The judge overseeing the Trump hush money case, Juan Merchan, and his family and court in Manhattan have received unsubstantiated threats since Trump’s hearing yesterday, two sources familiar with the matter said. There have been “dozens” of such threats to the judge and his chambers recently, one official said.

Bragg and other top officials in his office also continue to receive threats, one source said. The unsubstantiated threats have been in the form of phone calls, emails, and letters.

As Axios noted on Thursday, all of this—Trump’s dangerous rhetoric and the threats it has seemingly inspired—raises a “crucial question”: What’s it going to take for Merchan to issue a gag order against Trump?

“There is no court that would want to impose a gag order on a president of the United States,” J. Michael Luttig, a former federal judge, told the outlet.

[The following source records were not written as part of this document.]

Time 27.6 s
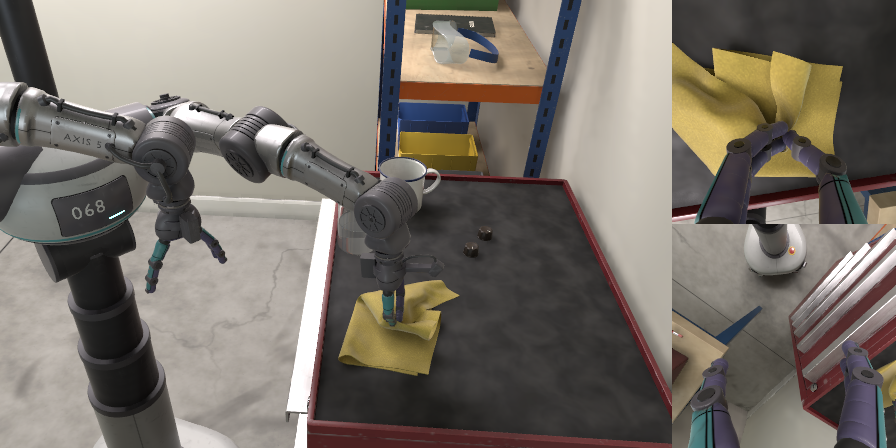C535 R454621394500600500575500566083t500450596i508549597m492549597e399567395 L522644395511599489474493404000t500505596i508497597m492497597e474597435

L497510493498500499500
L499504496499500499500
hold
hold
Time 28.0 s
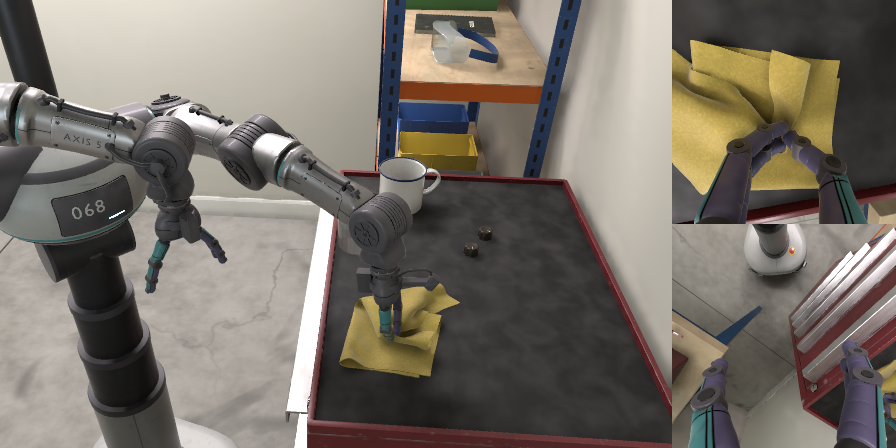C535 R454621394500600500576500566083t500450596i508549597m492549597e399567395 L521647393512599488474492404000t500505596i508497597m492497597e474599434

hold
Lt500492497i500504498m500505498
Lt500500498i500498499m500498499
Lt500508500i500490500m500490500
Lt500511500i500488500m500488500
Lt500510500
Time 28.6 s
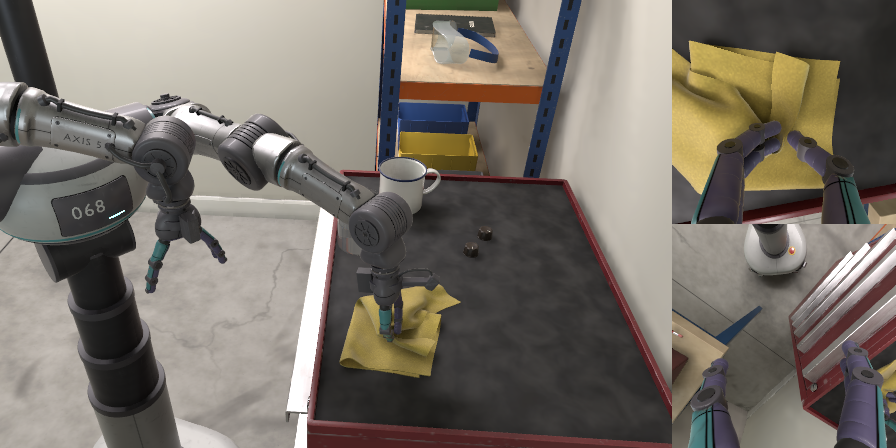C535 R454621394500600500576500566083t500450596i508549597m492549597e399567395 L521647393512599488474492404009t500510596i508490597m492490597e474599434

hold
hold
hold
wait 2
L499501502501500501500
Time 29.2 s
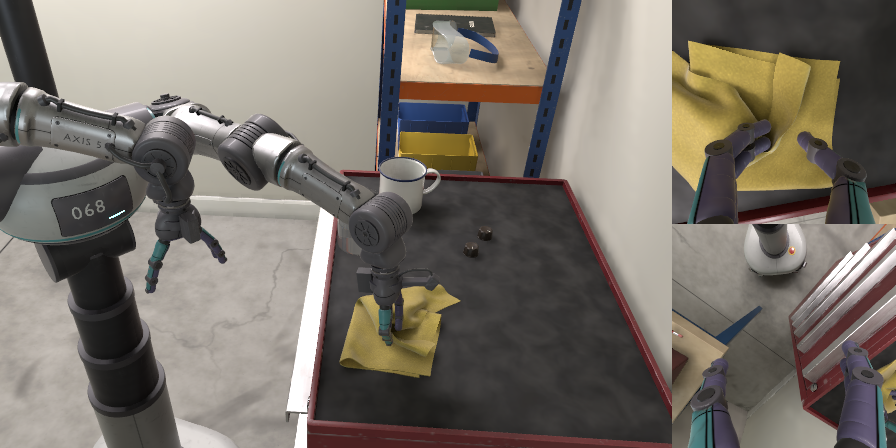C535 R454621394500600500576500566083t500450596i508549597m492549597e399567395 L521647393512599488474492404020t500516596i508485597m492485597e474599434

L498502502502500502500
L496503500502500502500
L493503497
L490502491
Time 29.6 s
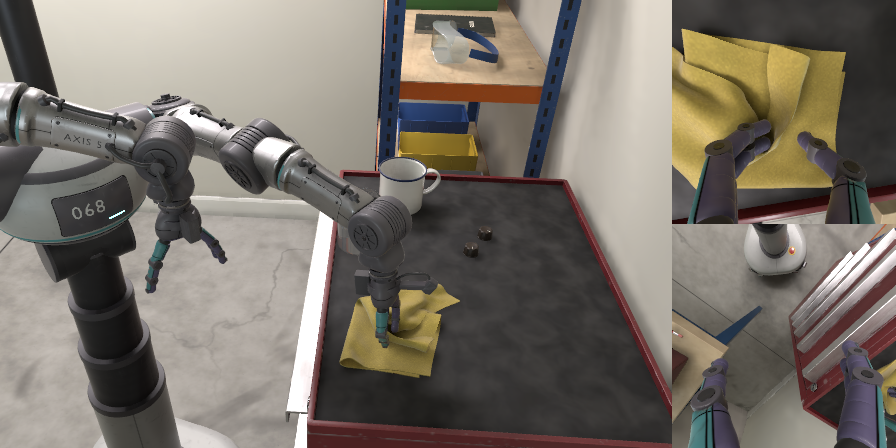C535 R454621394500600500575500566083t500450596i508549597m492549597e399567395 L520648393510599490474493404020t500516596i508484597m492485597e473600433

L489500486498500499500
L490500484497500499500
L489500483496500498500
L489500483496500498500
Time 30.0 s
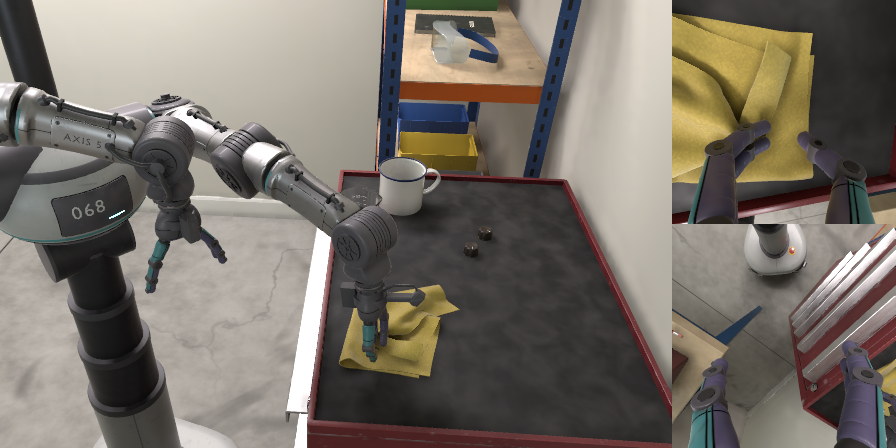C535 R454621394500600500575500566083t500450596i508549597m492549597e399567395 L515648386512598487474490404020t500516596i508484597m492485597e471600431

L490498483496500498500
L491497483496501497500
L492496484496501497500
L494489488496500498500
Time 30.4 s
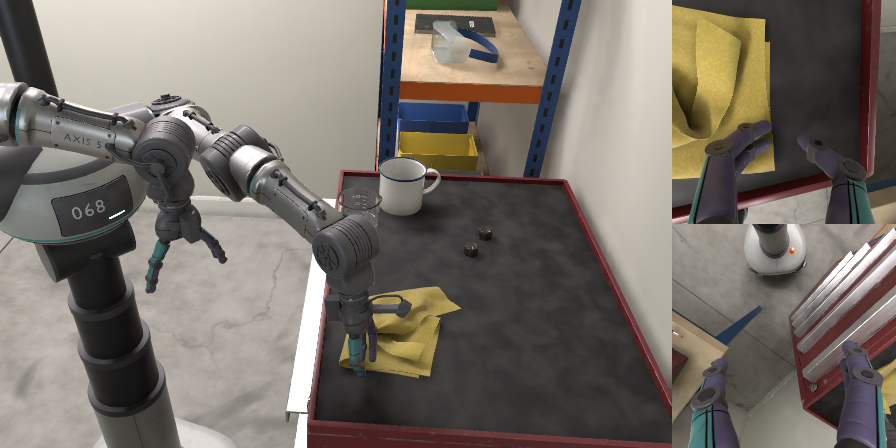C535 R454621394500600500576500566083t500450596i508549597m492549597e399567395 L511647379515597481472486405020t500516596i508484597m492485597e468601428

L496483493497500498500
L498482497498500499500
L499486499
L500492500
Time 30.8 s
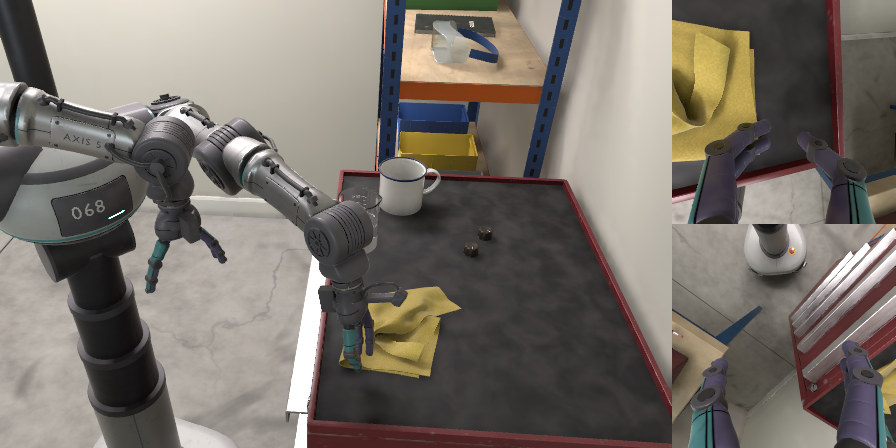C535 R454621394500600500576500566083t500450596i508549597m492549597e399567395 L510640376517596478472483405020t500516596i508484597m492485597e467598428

He added, however, that “if the former president forces the Manhattan criminal court, the court will have no choice.” After Merchan warned on Tuesday that both prosecutors and Trump’s team should “refrain from making statements that are likely to incite violence and civil unrest,” the ex-president’s attorney insisted his client’s previous rants on Truth Social were simply a result of his being “upset” and “frustrated” with the case and not meant to cause harm. “I don’t share your view that certain language is justified by frustration,” Merchan responded.

Incidentally, Trump’s subsequent attacks on Merchan and various prosecutors came after the ex-president’s eldest son tweeted a story with a photo of Merchan’s daughter.

Not surprisingly, congressional Republicans are already insisting that any gag order on Trump would be “unconstitutional” and “further demonstrate the weaponization of the New York justice system.”